The DRAM and Network rows of Table 7.7 assume an energy of 2pJ/bit to cross between two chips. The DRAM number includes one global communication on chip (21.3mm) and one chip crossing. The network number includes one global on-chip communication and two chip crossings - one to get to the router, and a second to get to the DRAM on the destination chip. Additional energy consumed in the DRAM chips and the network are discussed below.

Table 7.8 shows the area breakdown for the multi-core processor chip. Power limits FPUs (which includes register files and instruction memories) to occupy less than half the chip. The capacity of the L1-L3 arrays is then adjusted to fill the remaining area on the die. Note that the capacity of the memory arrays sets their area while the bandwidth provided at each level sets their power allowing these two parameters to be adjusted independently.
Table 7.8: Area breakdown of processor chip.

<table>
<thead>
<tr>
<th>Item</th>
<th>Units</th>
<th>Each (mm²)</th>
<th>Total (mm²)</th>
</tr>
</thead>
<tbody>
<tr>
<td>FPUs</td>
<td>2968</td>
<td>0.06</td>
<td>188</td>
</tr>
<tr>
<td>L1</td>
<td>742</td>
<td>0.09</td>
<td>66</td>
</tr>
<tr>
<td>L2/L3</td>
<td>371</td>
<td>0.36</td>
<td>132</td>
</tr>
</tbody>
</table>

Finally, as discussed in Section 6.2.2.1, leakage currents will still be significant, and account for roughly 30% of total chip power. This would raise the actual processor chip power to about 215W.

7.3.4 Processing Node

As pictured in Figure 7.16, a processing node consists of the multi-core processor chip described above and 16 1GB DRAM chips for an aggregate memory of 16GB/node. Each DRAM chip is assumed to have a 32-bit wide interface that operates at 11Gb/s per signal for a per-chip bandwidth of 5.5GWords/s. The 16 chips provide an aggregate bandwidth of 88GWords/s - slightly less than the 89GWords/s specified in Table 7.7. This DRAM interface consumes 512 differential signals (32 per DRAM chip) on the processor chip for the data path. We assume the control/address path consumes an additional 128 differential signals (8 dedicated to each DRAM), for a total of 640 signals.

Figure 7.17 diagrams two ways in which such a node may be packaged so that chip to chip interconnect is as direct as possible.

A contemporary commodity DRAM chip has an access energy of about 60pJ/bit.

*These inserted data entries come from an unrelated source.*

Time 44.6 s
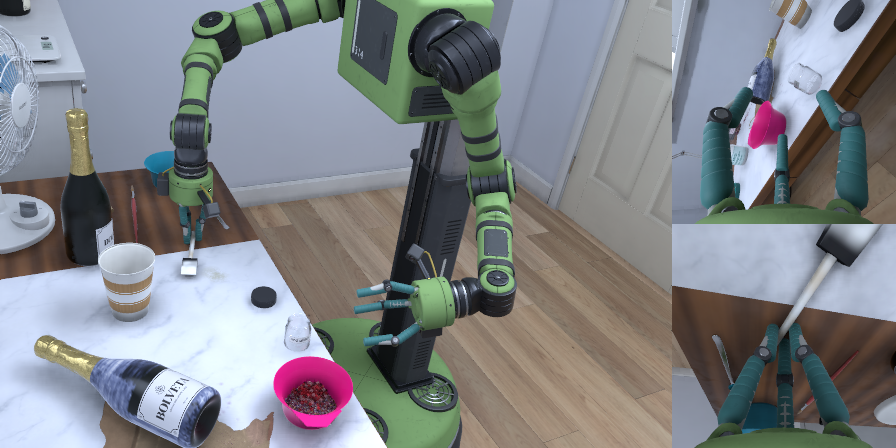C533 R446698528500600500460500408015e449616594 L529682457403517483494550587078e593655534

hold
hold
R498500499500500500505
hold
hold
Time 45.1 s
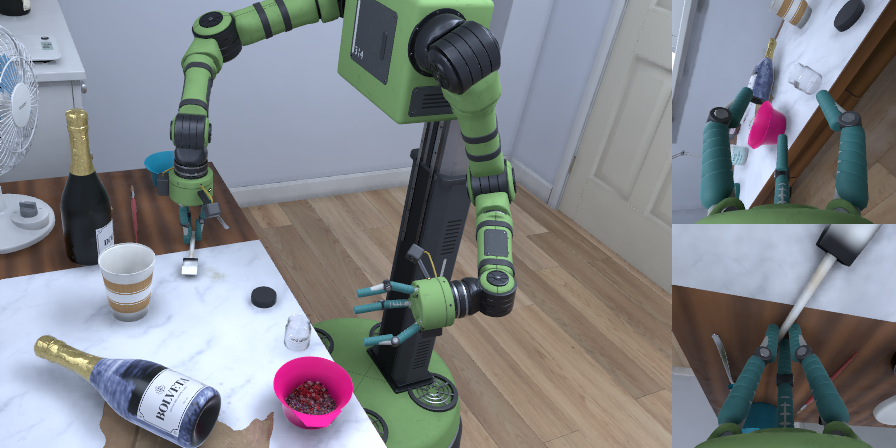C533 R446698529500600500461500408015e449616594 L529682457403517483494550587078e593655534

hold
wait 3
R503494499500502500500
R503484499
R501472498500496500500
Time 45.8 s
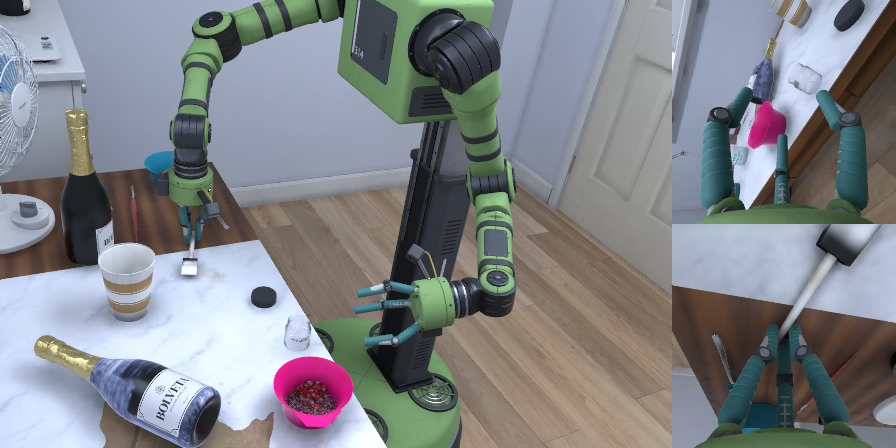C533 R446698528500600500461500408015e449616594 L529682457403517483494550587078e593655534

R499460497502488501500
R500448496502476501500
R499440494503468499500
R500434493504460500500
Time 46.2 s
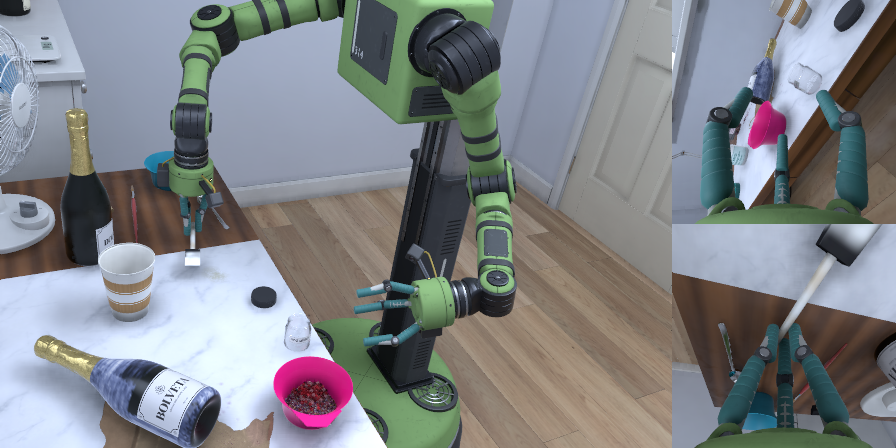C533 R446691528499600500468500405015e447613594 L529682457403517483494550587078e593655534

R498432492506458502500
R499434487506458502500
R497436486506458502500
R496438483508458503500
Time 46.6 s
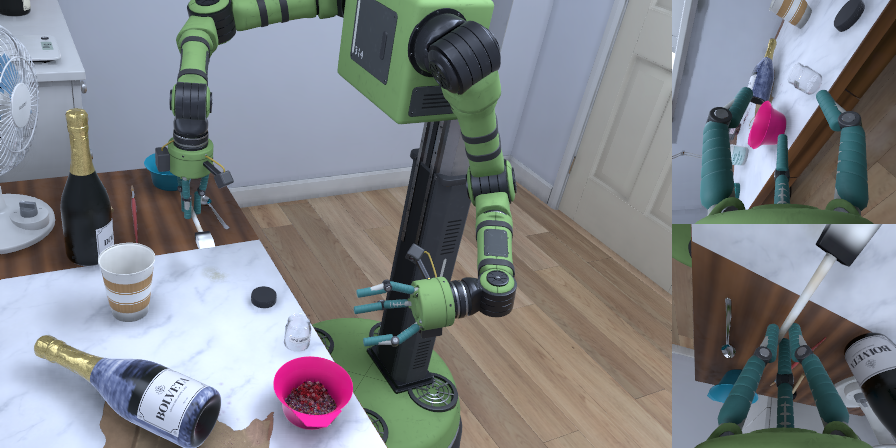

However, analysis suggests that by 2013 a DRAM can be built that can access an internal array with an energy of 0.5pJ/bit, transport a bit from the sense amp to the interface circuitry with an energy of 0.5pJ/bit, and drive a bit off chip with an energy of 2pJ/bit for a total access energy of 3pJ/bit. We use this more aggressive DRAM energy estimate here to assume design of a specialized DRAM optimized for high end systems. The internal access energy includes charging a 100fF bit line to the full power supply (0.1pJ) and 5× overhead. The transport includes driving 12mm of wire through a low swing and associated drivers, receivers, and repeaters.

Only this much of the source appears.